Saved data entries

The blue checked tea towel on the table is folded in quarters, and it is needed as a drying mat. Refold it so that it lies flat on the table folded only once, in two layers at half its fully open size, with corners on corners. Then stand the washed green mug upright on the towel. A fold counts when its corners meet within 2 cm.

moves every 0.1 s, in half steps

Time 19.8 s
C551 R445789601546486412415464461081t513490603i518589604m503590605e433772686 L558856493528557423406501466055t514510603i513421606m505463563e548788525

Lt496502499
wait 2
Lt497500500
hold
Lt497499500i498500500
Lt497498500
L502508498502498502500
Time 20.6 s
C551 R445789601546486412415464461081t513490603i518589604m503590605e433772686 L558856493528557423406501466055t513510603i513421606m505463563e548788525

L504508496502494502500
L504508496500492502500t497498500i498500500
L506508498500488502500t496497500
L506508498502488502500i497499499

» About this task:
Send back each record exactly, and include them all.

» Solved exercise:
The blue checked tea towel on the table is folded in quarters, and it is needed as a drying mat. Refold it so that it lies flat on the table folded only once, in two layers at half its fully open size, with corners on corners. Then stand the washed green mug upright on the towel. A fold counts when its corners meet within 2 cm.

moves every 0.1 s, in half steps

Time 19.8 s
C551 R445789601546486412415464461081t513490603i518589604m503590605e433772686 L558856493528557423406501466055t514510603i513421606m505463563e548788525

Lt496502499
wait 2
Lt497500500
hold
Lt497499500i498500500
Lt497498500
L502508498502498502500
Time 20.6 s
C551 R445789601546486412415464461081t513490603i518589604m503590605e433772686 L558856493528557423406501466055t513510603i513421606m505463563e548788525

L504508496502494502500
L504508496500492502500t497498500i498500500
L506508498500488502500t496497500
L506508498502488502500i497499499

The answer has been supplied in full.